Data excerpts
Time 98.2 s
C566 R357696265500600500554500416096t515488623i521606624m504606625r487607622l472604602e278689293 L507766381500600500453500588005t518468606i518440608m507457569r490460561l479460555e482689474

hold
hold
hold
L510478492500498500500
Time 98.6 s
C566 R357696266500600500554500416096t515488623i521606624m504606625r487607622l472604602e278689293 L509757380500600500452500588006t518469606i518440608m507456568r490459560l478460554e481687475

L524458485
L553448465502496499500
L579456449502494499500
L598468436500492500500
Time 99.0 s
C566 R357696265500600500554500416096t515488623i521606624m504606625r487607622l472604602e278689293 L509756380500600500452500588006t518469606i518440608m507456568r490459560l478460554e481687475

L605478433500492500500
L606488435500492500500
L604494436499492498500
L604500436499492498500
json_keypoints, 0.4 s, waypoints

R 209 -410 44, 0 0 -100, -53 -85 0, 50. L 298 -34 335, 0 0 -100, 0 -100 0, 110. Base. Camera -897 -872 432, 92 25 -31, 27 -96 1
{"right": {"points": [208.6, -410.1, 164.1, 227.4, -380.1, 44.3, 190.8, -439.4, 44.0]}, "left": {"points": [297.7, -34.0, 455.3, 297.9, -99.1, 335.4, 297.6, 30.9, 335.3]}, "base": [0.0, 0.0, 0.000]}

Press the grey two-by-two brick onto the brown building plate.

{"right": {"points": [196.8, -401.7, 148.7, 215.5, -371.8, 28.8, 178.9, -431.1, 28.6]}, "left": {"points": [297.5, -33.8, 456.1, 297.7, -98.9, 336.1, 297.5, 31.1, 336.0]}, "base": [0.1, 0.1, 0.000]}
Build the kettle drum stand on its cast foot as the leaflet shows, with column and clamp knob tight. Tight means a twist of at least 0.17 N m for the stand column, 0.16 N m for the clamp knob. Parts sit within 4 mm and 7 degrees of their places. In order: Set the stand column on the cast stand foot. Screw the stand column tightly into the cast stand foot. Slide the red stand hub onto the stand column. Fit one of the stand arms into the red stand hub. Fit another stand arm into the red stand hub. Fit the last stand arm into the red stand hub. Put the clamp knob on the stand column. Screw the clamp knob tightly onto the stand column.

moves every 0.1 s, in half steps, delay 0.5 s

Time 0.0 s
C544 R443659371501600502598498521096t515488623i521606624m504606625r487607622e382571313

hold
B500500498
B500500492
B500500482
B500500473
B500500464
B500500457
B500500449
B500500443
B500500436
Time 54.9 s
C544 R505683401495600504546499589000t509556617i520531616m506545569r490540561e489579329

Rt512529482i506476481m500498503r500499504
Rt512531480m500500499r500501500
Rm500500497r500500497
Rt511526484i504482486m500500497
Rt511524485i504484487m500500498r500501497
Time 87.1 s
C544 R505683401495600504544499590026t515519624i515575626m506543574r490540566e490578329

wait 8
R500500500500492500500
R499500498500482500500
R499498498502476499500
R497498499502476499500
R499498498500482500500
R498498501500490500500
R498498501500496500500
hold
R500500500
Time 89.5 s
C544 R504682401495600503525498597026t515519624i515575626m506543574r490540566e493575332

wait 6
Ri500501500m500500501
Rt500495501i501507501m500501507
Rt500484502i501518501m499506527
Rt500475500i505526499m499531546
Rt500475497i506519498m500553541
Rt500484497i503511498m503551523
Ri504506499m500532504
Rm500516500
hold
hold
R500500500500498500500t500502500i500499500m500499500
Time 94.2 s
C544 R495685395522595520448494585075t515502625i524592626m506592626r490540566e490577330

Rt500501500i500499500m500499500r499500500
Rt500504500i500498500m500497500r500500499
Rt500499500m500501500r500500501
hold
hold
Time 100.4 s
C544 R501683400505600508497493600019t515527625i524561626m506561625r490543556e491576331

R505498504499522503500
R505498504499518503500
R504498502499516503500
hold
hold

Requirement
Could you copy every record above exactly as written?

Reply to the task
Time 98.2 s
C566 R357696265500600500554500416096t515488623i521606624m504606625r487607622l472604602e278689293 L507766381500600500453500588005t518468606i518440608m507457569r490460561l479460555e482689474

hold
hold
hold
L510478492500498500500
Time 98.6 s
C566 R357696266500600500554500416096t515488623i521606624m504606625r487607622l472604602e278689293 L509757380500600500452500588006t518469606i518440608m507456568r490459560l478460554e481687475

L524458485
L553448465502496499500
L579456449502494499500
L598468436500492500500
Time 99.0 s
C566 R357696265500600500554500416096t515488623i521606624m504606625r487607622l472604602e278689293 L509756380500600500452500588006t518469606i518440608m507456568r490459560l478460554e481687475

L605478433500492500500
L606488435500492500500
L604494436499492498500
L604500436499492498500
json_keypoints, 0.4 s, waypoints

R 209 -410 44, 0 0 -100, -53 -85 0, 50. L 298 -34 335, 0 0 -100, 0 -100 0, 110. Base. Camera -897 -872 432, 92 25 -31, 27 -96 1
{"right": {"points": [208.6, -410.1, 164.1, 227.4, -380.1, 44.3, 190.8, -439.4, 44.0]}, "left": {"points": [297.7, -34.0, 455.3, 297.9, -99.1, 335.4, 297.6, 30.9, 335.3]}, "base": [0.0, 0.0, 0.000]}

Press the grey two-by-two brick onto the brown building plate.

{"right": {"points": [196.8, -401.7, 148.7, 215.5, -371.8, 28.8, 178.9, -431.1, 28.6]}, "left": {"points": [297.5, -33.8, 456.1, 297.7, -98.9, 336.1, 297.5, 31.1, 336.0]}, "base": [0.1, 0.1, 0.000]}
Build the kettle drum stand on its cast foot as the leaflet shows, with column and clamp knob tight. Tight means a twist of at least 0.17 N m for the stand column, 0.16 N m for the clamp knob. Parts sit within 4 mm and 7 degrees of their places. In order: Set the stand column on the cast stand foot. Screw the stand column tightly into the cast stand foot. Slide the red stand hub onto the stand column. Fit one of the stand arms into the red stand hub. Fit another stand arm into the red stand hub. Fit the last stand arm into the red stand hub. Put the clamp knob on the stand column. Screw the clamp knob tightly onto the stand column.

moves every 0.1 s, in half steps, delay 0.5 s

Time 0.0 s
C544 R443659371501600502598498521096t515488623i521606624m504606625r487607622e382571313

hold
B500500498
B500500492
B500500482
B500500473
B500500464
B500500457
B500500449
B500500443
B500500436
Time 54.9 s
C544 R505683401495600504546499589000t509556617i520531616m506545569r490540561e489579329

Rt512529482i506476481m500498503r500499504
Rt512531480m500500499r500501500
Rm500500497r500500497
Rt511526484i504482486m500500497
Rt511524485i504484487m500500498r500501497
Time 87.1 s
C544 R505683401495600504544499590026t515519624i515575626m506543574r490540566e490578329

wait 8
R500500500500492500500
R499500498500482500500
R499498498502476499500
R497498499502476499500
R499498498500482500500
R498498501500490500500
R498498501500496500500
hold
R500500500
Time 89.5 s
C544 R504682401495600503525498597026t515519624i515575626m506543574r490540566e493575332

wait 6
Ri500501500m500500501
Rt500495501i501507501m500501507
Rt500484502i501518501m499506527
Rt500475500i505526499m499531546
Rt500475497i506519498m500553541
Rt500484497i503511498m503551523
Ri504506499m500532504
Rm500516500
hold
hold
R500500500500498500500t500502500i500499500m500499500
Time 94.2 s
C544 R495685395522595520448494585075t515502625i524592626m506592626r490540566e490577330

Rt500501500i500499500m500499500r499500500
Rt500504500i500498500m500497500r500500499
Rt500499500m500501500r500500501
hold
hold
Time 100.4 s
C544 R501683400505600508497493600019t515527625i524561626m506561625r490543556e491576331

R505498504499522503500
R505498504499518503500
R504498502499516503500
hold
hold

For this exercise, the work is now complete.